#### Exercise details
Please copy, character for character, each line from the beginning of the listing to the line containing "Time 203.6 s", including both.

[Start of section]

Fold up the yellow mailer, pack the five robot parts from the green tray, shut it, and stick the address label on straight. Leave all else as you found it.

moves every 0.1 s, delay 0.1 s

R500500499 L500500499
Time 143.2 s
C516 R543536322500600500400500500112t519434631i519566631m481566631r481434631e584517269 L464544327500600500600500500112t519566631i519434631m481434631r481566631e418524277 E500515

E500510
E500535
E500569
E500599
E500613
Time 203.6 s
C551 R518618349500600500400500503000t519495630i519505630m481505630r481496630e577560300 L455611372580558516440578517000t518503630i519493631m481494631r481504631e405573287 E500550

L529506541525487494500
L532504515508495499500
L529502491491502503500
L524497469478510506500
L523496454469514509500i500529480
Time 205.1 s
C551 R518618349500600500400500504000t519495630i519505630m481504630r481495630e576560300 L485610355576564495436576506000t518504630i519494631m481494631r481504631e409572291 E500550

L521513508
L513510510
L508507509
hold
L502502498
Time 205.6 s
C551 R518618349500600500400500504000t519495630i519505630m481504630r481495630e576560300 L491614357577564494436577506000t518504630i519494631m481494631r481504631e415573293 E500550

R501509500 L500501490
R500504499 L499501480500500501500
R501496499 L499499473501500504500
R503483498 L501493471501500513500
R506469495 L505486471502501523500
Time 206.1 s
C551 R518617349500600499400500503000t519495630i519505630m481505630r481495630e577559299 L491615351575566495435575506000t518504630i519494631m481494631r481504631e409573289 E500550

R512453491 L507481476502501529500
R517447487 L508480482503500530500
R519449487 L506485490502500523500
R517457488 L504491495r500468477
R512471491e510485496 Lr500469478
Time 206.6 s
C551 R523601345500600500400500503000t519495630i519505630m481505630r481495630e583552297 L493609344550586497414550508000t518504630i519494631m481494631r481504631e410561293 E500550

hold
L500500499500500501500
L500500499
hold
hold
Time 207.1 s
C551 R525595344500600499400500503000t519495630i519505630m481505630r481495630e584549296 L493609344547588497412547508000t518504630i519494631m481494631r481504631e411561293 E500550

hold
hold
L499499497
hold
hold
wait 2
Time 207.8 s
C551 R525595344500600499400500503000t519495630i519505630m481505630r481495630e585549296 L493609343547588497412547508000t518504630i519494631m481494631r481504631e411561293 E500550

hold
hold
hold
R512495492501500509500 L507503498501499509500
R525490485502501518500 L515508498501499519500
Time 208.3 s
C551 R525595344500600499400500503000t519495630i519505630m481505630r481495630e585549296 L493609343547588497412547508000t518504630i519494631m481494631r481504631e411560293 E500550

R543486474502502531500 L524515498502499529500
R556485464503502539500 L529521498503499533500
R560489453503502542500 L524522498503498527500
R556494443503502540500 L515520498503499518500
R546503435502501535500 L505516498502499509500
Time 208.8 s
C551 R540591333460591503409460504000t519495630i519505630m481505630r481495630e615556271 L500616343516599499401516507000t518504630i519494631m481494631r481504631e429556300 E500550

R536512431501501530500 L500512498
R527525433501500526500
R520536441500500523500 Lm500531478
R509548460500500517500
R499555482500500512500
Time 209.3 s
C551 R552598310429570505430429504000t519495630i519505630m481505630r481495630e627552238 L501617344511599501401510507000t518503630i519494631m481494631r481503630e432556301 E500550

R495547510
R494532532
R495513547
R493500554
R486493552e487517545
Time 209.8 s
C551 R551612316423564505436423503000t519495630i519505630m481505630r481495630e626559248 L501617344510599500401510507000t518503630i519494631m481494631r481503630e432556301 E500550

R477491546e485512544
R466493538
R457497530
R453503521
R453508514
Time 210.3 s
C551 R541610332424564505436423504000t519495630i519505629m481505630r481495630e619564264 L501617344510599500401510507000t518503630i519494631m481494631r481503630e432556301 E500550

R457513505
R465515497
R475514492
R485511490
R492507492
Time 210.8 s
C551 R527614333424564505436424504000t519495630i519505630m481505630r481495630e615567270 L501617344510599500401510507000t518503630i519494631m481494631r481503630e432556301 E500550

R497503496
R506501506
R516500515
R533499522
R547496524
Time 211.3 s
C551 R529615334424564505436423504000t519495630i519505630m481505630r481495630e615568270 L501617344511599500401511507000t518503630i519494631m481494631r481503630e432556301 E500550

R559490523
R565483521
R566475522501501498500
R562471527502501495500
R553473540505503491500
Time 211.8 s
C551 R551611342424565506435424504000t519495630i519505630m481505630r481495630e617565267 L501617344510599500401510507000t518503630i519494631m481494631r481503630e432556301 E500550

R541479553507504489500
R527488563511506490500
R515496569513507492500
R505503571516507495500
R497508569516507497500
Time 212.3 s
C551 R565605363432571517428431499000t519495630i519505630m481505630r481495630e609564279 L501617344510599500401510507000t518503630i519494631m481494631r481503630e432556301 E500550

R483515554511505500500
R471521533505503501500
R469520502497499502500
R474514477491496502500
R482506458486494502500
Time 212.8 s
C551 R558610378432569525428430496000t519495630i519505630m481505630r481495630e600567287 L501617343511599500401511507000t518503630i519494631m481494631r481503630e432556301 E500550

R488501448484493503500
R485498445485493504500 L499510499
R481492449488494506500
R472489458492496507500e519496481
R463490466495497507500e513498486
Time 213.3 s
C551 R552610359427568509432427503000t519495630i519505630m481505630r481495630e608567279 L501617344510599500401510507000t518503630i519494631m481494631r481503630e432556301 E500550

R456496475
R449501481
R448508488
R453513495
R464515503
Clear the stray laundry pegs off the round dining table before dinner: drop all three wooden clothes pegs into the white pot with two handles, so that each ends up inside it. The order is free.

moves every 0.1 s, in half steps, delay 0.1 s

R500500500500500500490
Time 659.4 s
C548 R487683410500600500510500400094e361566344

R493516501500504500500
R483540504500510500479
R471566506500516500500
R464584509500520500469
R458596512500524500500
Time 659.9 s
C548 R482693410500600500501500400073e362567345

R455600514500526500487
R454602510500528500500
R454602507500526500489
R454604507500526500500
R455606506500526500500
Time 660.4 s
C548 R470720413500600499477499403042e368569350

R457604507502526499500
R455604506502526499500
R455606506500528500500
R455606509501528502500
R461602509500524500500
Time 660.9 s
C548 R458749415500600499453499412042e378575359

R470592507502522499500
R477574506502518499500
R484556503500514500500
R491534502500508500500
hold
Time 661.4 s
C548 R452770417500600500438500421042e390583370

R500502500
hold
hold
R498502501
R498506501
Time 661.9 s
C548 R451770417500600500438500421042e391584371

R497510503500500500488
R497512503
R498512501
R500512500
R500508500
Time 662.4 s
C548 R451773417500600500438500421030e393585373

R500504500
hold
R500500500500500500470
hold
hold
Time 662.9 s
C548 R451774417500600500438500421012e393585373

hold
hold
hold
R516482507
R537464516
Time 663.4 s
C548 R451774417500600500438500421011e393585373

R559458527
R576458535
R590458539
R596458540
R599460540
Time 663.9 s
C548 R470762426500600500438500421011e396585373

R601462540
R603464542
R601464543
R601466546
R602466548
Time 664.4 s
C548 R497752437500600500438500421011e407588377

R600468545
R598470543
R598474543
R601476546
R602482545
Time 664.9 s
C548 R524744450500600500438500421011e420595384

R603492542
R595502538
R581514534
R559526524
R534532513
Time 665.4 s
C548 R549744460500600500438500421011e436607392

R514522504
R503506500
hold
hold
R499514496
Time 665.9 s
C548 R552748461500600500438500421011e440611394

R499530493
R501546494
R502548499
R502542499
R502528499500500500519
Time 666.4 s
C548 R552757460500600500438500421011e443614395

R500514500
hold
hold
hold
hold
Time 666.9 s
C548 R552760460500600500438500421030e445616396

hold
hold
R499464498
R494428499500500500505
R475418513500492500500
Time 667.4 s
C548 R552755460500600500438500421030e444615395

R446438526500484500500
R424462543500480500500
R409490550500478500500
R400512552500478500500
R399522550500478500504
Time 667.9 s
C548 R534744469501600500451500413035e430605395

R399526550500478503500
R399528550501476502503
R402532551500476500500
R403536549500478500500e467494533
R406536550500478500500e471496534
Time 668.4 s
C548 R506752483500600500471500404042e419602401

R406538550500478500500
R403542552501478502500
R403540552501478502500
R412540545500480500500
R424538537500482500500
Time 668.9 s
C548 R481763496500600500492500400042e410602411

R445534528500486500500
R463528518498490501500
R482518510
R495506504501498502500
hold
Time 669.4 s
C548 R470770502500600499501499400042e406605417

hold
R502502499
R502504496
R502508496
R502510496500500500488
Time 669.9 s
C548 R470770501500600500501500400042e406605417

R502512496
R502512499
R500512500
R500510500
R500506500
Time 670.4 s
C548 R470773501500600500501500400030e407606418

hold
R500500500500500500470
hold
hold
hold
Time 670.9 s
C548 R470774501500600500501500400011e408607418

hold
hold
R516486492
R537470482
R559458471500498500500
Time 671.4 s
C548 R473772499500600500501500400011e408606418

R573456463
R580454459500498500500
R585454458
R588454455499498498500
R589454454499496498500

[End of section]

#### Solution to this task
Fold up the yellow mailer, pack the five robot parts from the green tray, shut it, and stick the address label on straight. Leave all else as you found it.

moves every 0.1 s, delay 0.1 s

R500500499 L500500499
Time 143.2 s
C516 R543536322500600500400500500112t519434631i519566631m481566631r481434631e584517269 L464544327500600500600500500112t519566631i519434631m481434631r481566631e418524277 E500515

E500510
E500535
E500569
E500599
E500613
Time 203.6 s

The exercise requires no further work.